Venerable Institutions, Iconic Products, and Key Texts Mark an Anniversary in 2016

Skidmore, Owings & Merrill is celebrating its 80th anniversary this year. Courtesy SOM © Ezra Stoller/Esto There are many reasons to celebrate architecture and design in the coming months as these venerable institutions, iconic products, and key texts mark an anniversary this year.​ 150th School of the Art Institute of Chicago Courtesy Jaclyn Rivas A […]

Skidmore, Owings & Merrill is celebrating its 80th anniversary this year.

Courtesy SOM © Ezra Stoller/Esto

There are many reasons to celebrate architecture and design in the coming months as these venerable institutions, iconic products, and key texts mark an anniversary this year.​


150th
School of the Art Institute of Chicago

Courtesy Jaclyn Rivas

A collective of studio artists founded the Chicago Academy of Design in 1866. The Great Fire destroyed that building in 1871, but the institution survived to become one of America’s largest art and design colleges.

120th 
Swarovski

A 325-page coffee table book recently published by Rizzoli shows how the Austrian company’s crystals have played a starring role in design history, from the film Breakfast at Tiffany’s to the 2012 Venice Architecture Biennale.

105th
Frank Lloyd Wright builds Taliesin

Courtesy Andrew Pielage

The name of Wright’s home in Spring Green, Wisconsin, built in 1911, is Welsh for “Shining Brow.” It was declared a National Historic Landmark in 1976.

Courtesy Steelcase

100th
Steelcase 601 desk series

As wood furniture fell out of favor due to concerns about fire safety, the Metal Furniture Company (now Steelcase) built its first series of steel office desks as part of a bid for a large government project in Boston.

80th
Skidmore, Owings & Merrill is founded

Brothers-in-law Louis Skidmore and Nathaniel Owings first worked together on the Century of Progress exposition plan in Chicago in 1933, but then went their separate ways. But a 1935 meeting at Paddington Station in London rekindled the partnership, and the architecture firm was founded on January 1, 1936, at 104 South Michigan in Chicago.

70th
Vespa

The Piaggio Group is releasing a special series of three Vespa Settantesimo models—the Primavera, the GTS, and the PX—to celebrate the Italian scooter’s birthday.

Courtesy Knoll

75th
Jens Risom + Knoll collaboration

Risom began to officially work on the 600 series, the Hans G. Knoll Furniture Company’s first collection of specially commissioned furniture, in 1941. The company’s first catalogue in 1942 advertised 15 of these pieces, including the classics now known as the Risom Lounge chair and the Amoeba Table.

60th
Carl Hansen & Søn CH2Ø

Courtesy Carl Hansen & Søn

When Hans Wegner designed this chair in 1956, it proved so complicated to produce that only one prototype was ever made. It later turned out that Wegner was simply ahead of his time—the CH2Ø was finally put into production in 2005.

60th 
Herman Miller Marshmallow sofa

Courtesy Herman Miller

Irving Harper came up with the design of this Herman Miller icon over the course of one weekend to take advantage of a new production method for cushions. The manufacturing process never fulfilled its promise, however, so the cushions had to be fabricated by hand.

55th
Salone del Mobile

A handful of Italian furniture manufacturers came together in 1961 to create a platform where local design could be promoted for the export market, and they ended up founding one of the design world’s most important annual rituals.

50th 
Global Furniture

The manufacturer of affordable office furnishings has grown in the past 50 years to encompass solutions for elder care and acute care, as well as furniture for government offices in the United States and Canada.

50th 
Complexity & Contradiction in Architecture

One of the finest arguments ever made against purism and for “messy vitality,” Robert Venturi’s text for Postmodernist architecture was published by MoMA in New York.

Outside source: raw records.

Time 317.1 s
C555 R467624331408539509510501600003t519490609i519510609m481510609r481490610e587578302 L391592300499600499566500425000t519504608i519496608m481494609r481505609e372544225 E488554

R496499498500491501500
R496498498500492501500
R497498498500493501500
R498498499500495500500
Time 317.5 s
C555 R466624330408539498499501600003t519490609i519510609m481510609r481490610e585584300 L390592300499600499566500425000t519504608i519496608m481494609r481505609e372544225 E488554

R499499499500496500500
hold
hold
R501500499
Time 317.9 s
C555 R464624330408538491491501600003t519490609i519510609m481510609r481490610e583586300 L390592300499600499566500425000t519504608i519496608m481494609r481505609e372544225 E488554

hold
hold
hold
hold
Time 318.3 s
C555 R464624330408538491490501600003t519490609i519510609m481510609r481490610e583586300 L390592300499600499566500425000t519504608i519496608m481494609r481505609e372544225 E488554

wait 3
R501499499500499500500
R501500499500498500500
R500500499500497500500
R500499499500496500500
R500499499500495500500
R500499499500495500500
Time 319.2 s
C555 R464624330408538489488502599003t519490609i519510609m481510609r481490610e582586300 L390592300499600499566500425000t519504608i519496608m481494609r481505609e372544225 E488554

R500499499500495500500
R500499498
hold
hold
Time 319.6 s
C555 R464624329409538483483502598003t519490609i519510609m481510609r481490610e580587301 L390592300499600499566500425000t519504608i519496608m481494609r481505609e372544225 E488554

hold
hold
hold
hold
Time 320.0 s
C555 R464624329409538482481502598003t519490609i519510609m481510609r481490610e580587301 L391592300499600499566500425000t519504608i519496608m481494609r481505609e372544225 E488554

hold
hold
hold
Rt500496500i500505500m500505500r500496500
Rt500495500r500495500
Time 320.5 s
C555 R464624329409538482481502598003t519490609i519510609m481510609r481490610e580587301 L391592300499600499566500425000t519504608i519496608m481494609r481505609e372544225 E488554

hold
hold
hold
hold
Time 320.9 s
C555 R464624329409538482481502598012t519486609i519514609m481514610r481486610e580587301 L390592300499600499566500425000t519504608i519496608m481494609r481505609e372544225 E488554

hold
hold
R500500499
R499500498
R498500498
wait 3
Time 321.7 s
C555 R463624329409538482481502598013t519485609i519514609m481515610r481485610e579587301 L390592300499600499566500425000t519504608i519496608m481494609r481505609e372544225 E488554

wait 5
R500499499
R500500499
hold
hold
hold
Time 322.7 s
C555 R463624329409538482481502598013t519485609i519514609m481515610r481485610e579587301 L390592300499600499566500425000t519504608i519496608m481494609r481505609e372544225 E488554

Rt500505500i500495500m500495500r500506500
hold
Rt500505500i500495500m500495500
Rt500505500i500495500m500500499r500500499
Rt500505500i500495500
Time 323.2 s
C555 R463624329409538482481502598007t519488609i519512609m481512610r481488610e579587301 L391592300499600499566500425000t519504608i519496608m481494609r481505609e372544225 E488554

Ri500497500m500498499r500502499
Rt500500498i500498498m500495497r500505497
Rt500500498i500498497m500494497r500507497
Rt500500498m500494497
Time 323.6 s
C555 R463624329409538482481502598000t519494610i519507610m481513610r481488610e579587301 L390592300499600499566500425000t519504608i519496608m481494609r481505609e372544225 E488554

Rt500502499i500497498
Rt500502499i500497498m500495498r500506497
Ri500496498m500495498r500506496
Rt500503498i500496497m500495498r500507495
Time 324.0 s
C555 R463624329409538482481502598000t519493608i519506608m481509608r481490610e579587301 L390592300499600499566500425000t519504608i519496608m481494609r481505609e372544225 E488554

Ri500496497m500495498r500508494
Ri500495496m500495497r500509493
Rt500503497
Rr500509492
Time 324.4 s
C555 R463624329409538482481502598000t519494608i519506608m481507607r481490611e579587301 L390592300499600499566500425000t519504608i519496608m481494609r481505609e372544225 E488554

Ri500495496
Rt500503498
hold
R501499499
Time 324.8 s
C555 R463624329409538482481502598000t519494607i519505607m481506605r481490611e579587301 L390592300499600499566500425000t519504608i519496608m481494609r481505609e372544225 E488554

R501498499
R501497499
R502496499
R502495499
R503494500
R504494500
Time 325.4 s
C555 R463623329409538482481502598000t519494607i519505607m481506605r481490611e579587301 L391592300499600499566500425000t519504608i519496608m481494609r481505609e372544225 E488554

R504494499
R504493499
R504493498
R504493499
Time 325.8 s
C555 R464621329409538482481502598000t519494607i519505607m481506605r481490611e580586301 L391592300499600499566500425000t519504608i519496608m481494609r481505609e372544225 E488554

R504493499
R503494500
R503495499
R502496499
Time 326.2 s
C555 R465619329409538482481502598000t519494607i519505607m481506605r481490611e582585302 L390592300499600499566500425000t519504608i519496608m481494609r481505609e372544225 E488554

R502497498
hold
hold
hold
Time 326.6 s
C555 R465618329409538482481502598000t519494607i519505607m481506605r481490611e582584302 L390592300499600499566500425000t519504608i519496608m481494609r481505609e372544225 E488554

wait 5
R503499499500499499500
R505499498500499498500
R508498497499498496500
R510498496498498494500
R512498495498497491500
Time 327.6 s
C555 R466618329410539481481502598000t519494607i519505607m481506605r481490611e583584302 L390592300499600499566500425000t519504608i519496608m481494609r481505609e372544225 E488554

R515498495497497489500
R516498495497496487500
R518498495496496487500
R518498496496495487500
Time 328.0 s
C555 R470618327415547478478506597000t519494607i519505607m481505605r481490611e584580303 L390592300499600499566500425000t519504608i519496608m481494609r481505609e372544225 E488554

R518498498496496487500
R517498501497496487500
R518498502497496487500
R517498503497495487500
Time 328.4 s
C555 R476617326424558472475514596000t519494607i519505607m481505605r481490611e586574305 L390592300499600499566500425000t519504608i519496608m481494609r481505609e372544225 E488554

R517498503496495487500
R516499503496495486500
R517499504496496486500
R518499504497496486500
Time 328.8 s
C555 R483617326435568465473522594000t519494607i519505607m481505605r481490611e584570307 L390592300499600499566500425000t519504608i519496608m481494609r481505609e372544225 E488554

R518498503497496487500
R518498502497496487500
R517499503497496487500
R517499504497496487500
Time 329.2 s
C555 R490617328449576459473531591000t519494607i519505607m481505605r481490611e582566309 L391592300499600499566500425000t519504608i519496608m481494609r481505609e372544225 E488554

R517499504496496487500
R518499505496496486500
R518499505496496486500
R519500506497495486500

Courtesy Collective Design

35th
Memphis Group

The colors, materials, and forms first unleashed by a group of young Italian architects in Milan’s Arc74 showroom on September 18, 1981, have enjoyed a return to favor in our own decade.

30th
Cappellini Thinking Man’s Chair

This early Jasper Morrison design, prototyped for an exhibition in Japan, was initially called the Drinking Man’s Chair—the discs at the ends of the arms were intended to hold glasses. The name was changed before Cappellini began producing the piece in 1989.

10th
Flexform Infinity Bookshelf

Courtesy Flexform

Designer Antonio Citterio wanted the structure to disappear, putting the emphasis on the contents, so he made the walls of the Infinity bookshelf as thin as possible. Leather boxes in different colors added another layer of compositional possibilities.